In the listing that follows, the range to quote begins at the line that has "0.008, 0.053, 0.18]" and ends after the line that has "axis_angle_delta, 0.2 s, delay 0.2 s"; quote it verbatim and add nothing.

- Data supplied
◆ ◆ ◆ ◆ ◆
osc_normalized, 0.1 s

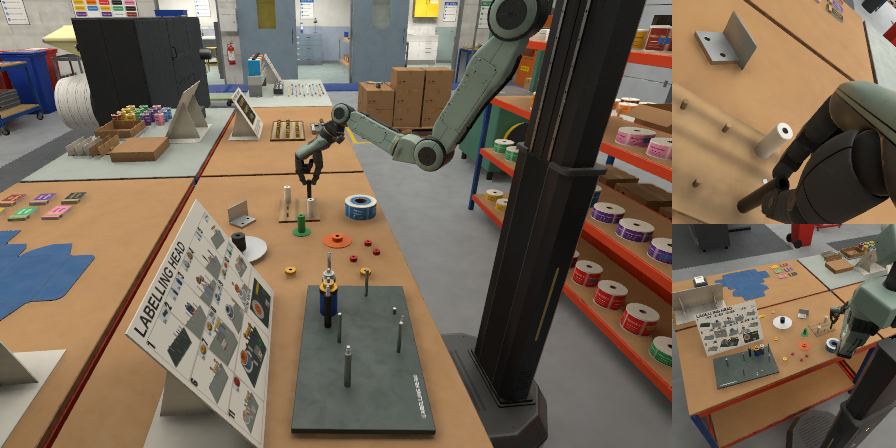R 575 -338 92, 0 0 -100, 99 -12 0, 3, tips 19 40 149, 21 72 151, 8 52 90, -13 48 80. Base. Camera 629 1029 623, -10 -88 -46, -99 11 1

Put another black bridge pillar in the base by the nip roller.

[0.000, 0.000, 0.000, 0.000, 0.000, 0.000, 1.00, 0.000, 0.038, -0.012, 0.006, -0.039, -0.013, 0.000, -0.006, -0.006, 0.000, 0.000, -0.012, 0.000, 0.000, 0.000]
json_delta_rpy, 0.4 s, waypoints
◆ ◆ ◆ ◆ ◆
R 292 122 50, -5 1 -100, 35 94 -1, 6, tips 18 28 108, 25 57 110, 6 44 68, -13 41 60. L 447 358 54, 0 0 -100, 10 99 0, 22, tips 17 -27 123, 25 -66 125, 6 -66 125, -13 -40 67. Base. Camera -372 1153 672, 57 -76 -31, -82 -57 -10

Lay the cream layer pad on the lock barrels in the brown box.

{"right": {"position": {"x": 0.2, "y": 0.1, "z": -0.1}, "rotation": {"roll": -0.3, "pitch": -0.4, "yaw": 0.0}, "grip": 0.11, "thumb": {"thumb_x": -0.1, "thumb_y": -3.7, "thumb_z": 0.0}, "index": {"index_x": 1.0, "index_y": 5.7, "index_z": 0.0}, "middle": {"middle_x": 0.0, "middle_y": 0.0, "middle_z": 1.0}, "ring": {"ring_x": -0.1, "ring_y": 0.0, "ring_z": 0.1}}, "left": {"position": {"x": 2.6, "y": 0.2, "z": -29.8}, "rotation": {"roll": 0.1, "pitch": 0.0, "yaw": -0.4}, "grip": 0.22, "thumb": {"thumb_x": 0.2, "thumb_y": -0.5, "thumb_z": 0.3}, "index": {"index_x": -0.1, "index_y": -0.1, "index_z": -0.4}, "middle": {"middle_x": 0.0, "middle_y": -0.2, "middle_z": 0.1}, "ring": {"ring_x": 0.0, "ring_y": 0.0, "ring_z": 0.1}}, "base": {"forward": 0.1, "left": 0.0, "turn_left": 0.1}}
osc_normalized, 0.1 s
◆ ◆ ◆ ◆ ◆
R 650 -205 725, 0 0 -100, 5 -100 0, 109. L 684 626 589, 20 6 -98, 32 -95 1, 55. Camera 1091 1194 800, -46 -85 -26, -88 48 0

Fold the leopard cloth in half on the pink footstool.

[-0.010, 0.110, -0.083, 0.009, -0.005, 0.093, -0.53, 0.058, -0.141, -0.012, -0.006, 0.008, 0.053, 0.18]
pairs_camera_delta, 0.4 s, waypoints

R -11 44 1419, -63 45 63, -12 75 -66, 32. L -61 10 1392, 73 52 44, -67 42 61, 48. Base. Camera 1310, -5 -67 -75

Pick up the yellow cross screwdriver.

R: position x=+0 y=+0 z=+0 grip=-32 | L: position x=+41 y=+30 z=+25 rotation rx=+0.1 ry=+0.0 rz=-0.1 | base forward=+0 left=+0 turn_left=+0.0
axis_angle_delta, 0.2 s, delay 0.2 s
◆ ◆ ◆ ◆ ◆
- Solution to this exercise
[-0.010, 0.110, -0.083, 0.009, -0.005, 0.093, -0.53, 0.058, -0.141, -0.012, -0.006, 0.008, 0.053, 0.18]
pairs_camera_delta, 0.4 s, waypoints

R -11 44 1419, -63 45 63, -12 75 -66, 32. L -61 10 1392, 73 52 44, -67 42 61, 48. Base. Camera 1310, -5 -67 -75

Pick up the yellow cross screwdriver.

R: position x=+0 y=+0 z=+0 grip=-32 | L: position x=+41 y=+30 z=+25 rotation rx=+0.1 ry=+0.0 rz=-0.1 | base forward=+0 left=+0 turn_left=+0.0
axis_angle_delta, 0.2 s, delay 0.2 s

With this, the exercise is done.